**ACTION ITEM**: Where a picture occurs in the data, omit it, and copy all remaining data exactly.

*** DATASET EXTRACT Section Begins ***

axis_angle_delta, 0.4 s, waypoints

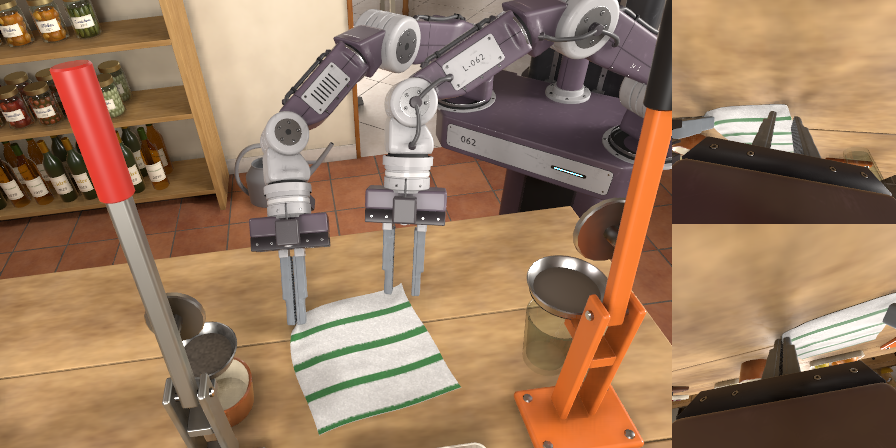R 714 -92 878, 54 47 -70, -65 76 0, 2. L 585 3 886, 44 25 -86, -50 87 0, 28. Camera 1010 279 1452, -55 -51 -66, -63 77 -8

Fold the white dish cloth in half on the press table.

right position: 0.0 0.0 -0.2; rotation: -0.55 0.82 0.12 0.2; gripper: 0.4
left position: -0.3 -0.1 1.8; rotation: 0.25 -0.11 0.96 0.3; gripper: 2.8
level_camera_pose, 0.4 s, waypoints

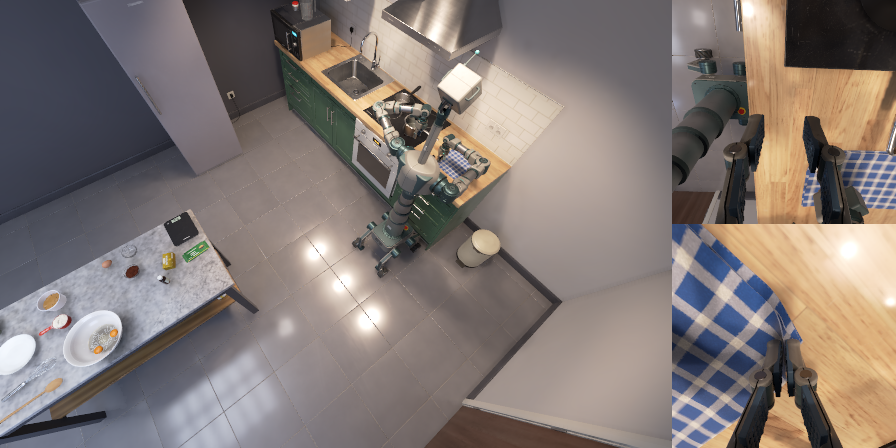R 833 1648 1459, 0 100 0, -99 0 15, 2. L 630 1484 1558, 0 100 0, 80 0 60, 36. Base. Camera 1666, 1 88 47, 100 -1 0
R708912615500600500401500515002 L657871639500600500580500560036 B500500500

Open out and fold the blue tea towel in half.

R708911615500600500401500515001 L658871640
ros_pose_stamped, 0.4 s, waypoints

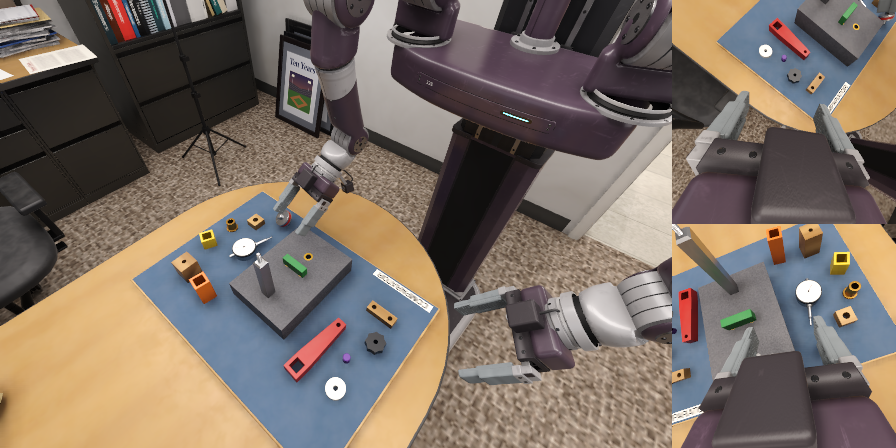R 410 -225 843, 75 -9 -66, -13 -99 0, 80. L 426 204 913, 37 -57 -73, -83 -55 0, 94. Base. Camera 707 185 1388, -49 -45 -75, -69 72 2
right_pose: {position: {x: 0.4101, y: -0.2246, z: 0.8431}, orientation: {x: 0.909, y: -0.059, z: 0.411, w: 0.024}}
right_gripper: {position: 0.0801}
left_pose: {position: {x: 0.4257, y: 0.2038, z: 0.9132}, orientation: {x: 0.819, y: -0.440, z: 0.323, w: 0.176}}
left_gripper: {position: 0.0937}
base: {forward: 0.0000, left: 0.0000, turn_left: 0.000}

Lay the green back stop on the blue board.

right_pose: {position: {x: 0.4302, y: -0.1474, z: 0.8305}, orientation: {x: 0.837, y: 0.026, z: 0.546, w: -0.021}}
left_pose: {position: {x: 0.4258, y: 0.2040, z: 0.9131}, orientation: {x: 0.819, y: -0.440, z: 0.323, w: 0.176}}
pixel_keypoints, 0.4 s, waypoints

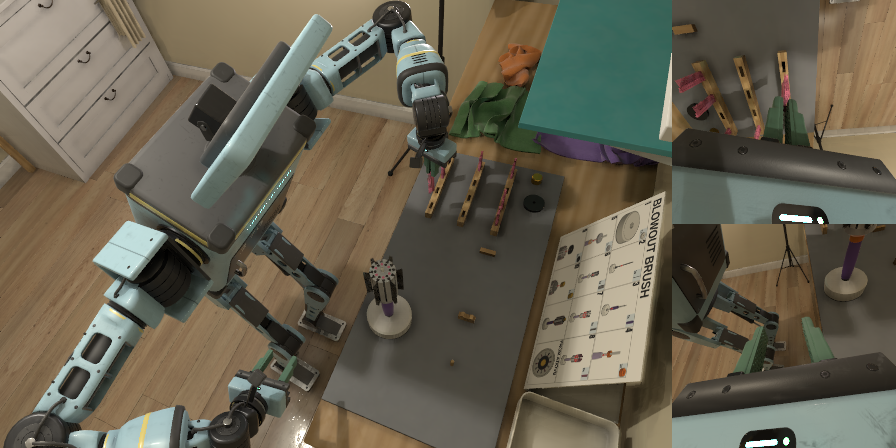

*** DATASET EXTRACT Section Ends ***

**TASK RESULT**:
axis_angle_delta, 0.4 s, waypoints

R 714 -92 878, 54 47 -70, -65 76 0, 2. L 585 3 886, 44 25 -86, -50 87 0, 28. Camera 1010 279 1452, -55 -51 -66, -63 77 -8

Fold the white dish cloth in half on the press table.

right position: 0.0 0.0 -0.2; rotation: -0.55 0.82 0.12 0.2; gripper: 0.4
left position: -0.3 -0.1 1.8; rotation: 0.25 -0.11 0.96 0.3; gripper: 2.8
level_camera_pose, 0.4 s, waypoints

R 833 1648 1459, 0 100 0, -99 0 15, 2. L 630 1484 1558, 0 100 0, 80 0 60, 36. Base. Camera 1666, 1 88 47, 100 -1 0
R708912615500600500401500515002 L657871639500600500580500560036 B500500500

Open out and fold the blue tea towel in half.

R708911615500600500401500515001 L658871640
ros_pose_stamped, 0.4 s, waypoints

R 410 -225 843, 75 -9 -66, -13 -99 0, 80. L 426 204 913, 37 -57 -73, -83 -55 0, 94. Base. Camera 707 185 1388, -49 -45 -75, -69 72 2
right_pose: {position: {x: 0.4101, y: -0.2246, z: 0.8431}, orientation: {x: 0.909, y: -0.059, z: 0.411, w: 0.024}}
right_gripper: {position: 0.0801}
left_pose: {position: {x: 0.4257, y: 0.2038, z: 0.9132}, orientation: {x: 0.819, y: -0.440, z: 0.323, w: 0.176}}
left_gripper: {position: 0.0937}
base: {forward: 0.0000, left: 0.0000, turn_left: 0.000}

Lay the green back stop on the blue board.

right_pose: {position: {x: 0.4302, y: -0.1474, z: 0.8305}, orientation: {x: 0.837, y: 0.026, z: 0.546, w: -0.021}}
left_pose: {position: {x: 0.4258, y: 0.2040, z: 0.9131}, orientation: {x: 0.819, y: -0.440, z: 0.323, w: 0.176}}
pixel_keypoints, 0.4 s, waypoints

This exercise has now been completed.